5 Comments on “2012 Electoral Math”

  1. [1] 
    Michale wrote:

    This election is going to be a nail-biter, that much is certain..

    As cliche as it sounds, the future of this country is at stake..

    Will we rise to our former glory??

    Or will we become Greece???

    Michale.....

  2. [2] 
    oldgulph wrote:

    Presidential elections don't have to be this way.

    * * *
    Current federal law (Title 3, chapter 1, section 6 of the United States Code) requires the states to report the November popular vote numbers (the "canvas") in what is called a "Certificate of Ascertainment." They list the electors and the number of votes cast for each.

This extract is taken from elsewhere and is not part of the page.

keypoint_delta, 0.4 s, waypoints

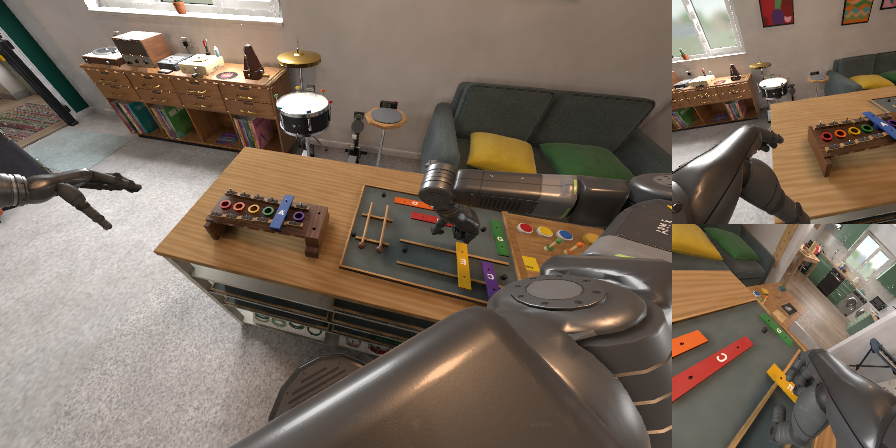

The Congress meets in joint session to count the electoral votes reported in the Certificates of Ascertainment. You can see the Certificates of Ascertainment for all 50 states and the District of Columbia containing the official count of the popular vote at the NARA web site.

    * * *

    The National Popular Vote bill would guarantee the Presidency to the candidate who receives the most popular votes in all 50 states (and DC).

    * * *

    Every vote, everywhere, would be politically relevant and equal in presidential elections. No more distorting and divisive red and blue state maps. There would no longer be a handful of 'battleground' states where voters and policies are more important than those of the voters in more than 3/4ths of the states that now are just 'spectators' and ignored after the primaries.

    * * *

    When the bill is enacted by states possessing a majority of the electoral votes– enough electoral votes to elect a President (270 of 538), all the electoral votes from the enacting states would be awarded to the presidential candidate who receives the most popular votes in all 50 states and DC.

    * * *

    The bill uses the power given to each state by the Founding Fathers in the Constitution to change how they award their electoral votes for President. Historically, virtually all of the major changes in the method of electing the President, including ending the requirement that only men who owned substantial property could vote and 48 current state-by-state winner-take-all laws, have come about by state legislative action.

    * * *

    In Gallup polls since 1944, only about 20% of the public has supported the current system of awarding all of a state's electoral votes to the presidential candidate who receives the most votes in each separate state (with about 70% opposed and about 10% undecided). Support for a national popular vote is strong among Republicans, Democrats, and Independent voters, as well as every demographic group in virtually every state surveyed in recent polls in closely divided Battleground states: CO – 68%, FL – 78%, IA 75%, MI – 73%, MO – 70%, NH – 69%, NV – 72%, NM– 76%, NC – 74%, OH – 70%, PA – 78%, VA – 74%, and WI – 71%; in Small states (3 to 5 electoral votes): AK – 70%, DC – 76%, DE – 75%, ID – 77%, ME – 77%, MT – 72%, NE 74%, NH – 69%, NV – 72%, NM – 76%, OK – 81%, RI – 74%, SD – 71%, UT – 70%, VT – 75%, WV – 81%, and WY – 69%; in Southern and Border states: AR – 80%,, KY- 80%, MS – 77%, MO – 70%, NC – 74%, OK – 81%, SC – 71%, TN – 83%, VA – 74%, and WV – 81%; and in other states polled: AZ – 67%, CA – 70%, CT – 74%, MA – 73%, MN – 75%, NY – 79%, OR – 76%, and WA – 77%. Americans believe that the candidate who receives the most votes should win.

    * * *

    The bill has passed 31 state legislative chambers in 21 states. The bill has been enacted by 9 jurisdictions possessing 132 electoral votes - 49% of the 270 necessary to go into effect.

    * * *

    NationalPopularVote * * *
    Follow National Popular Vote on Facebook via NationalPopularVoteInc

  3. [3] 
    Chris1962 wrote:
  4. [4] 
    Chris Weigant wrote:

    Chris1962 -

    Ah, c'mon, that's your ONLY comment on this article? I'm disappointed, you're usually more into this stats-n-charts stuff...

    :-)

    Heh.

    -CW

  5. [5] 
    Chris1962 wrote:

    Oh, you know I'll be commenting. I'm just tense. Big day tomorrow, don'tcha know. I'll have to be doing some nar-nee-nar-nee-nar-narring for awhile, but I look forward to a good discussion after that about the ruling and where you think the parties take it from there.